Fair enough. My last question would be on the CapEx. So we have done about INR 100 crore CapEx in H1. What should be the CapEx number for H2, and have you finalized any plans for the PLI scheme for garments as well as for advanced materials division yet?
Right. So, on a full year, we expect to be between INR 150 crore-INR 180 crore range. That's our current visibility for this year. On DLI, we have, you know, taken all initial preparatory steps, including, you know, the process of formation of company. But we are still internally sort of finalizing our capital allocation also given that, you know, businesses like AMD, which is very attractive, and finding that balance. So perhaps in the next quarter call, we will have more clarity on CapEx for next year or so. And then, of course, when DLI 2 comes, we will we will definitely apply for it.
Okay, got it. Thanks. Thanks a lot. That's it from my side.

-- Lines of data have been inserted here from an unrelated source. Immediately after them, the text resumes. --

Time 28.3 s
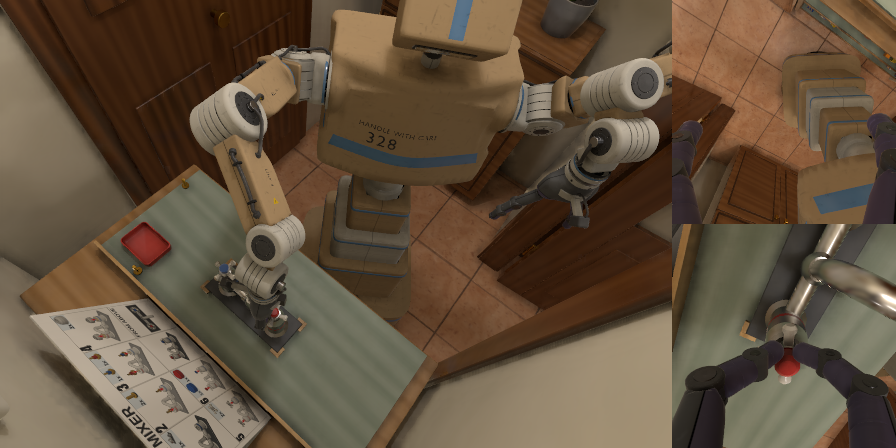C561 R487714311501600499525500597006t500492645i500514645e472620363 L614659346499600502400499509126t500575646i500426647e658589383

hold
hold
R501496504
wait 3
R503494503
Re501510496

Thank you very much, sir. We take the next question from the line of Mr. Amit Kumar from the Mirae Investments. Please go ahead, sir.
Yeah, thank you so much. Yeah, my question was, it was answered, so that's it at my end. Thank you so much.
Thank you, sir. Ladies and gentlemen, that was the last question for the day. I now hand the conference over to Mr. Sunil for closing comments. Thank you, over to you, sir.
Sure. Thank you all very much for joining us today. We'll meet you in one more quarter. Thank you. Bye now. Thank you.
Thank you. On behalf of Arvind Limited, I conclude this conference call. Thank you for joining us, and you may now disconnect your lines.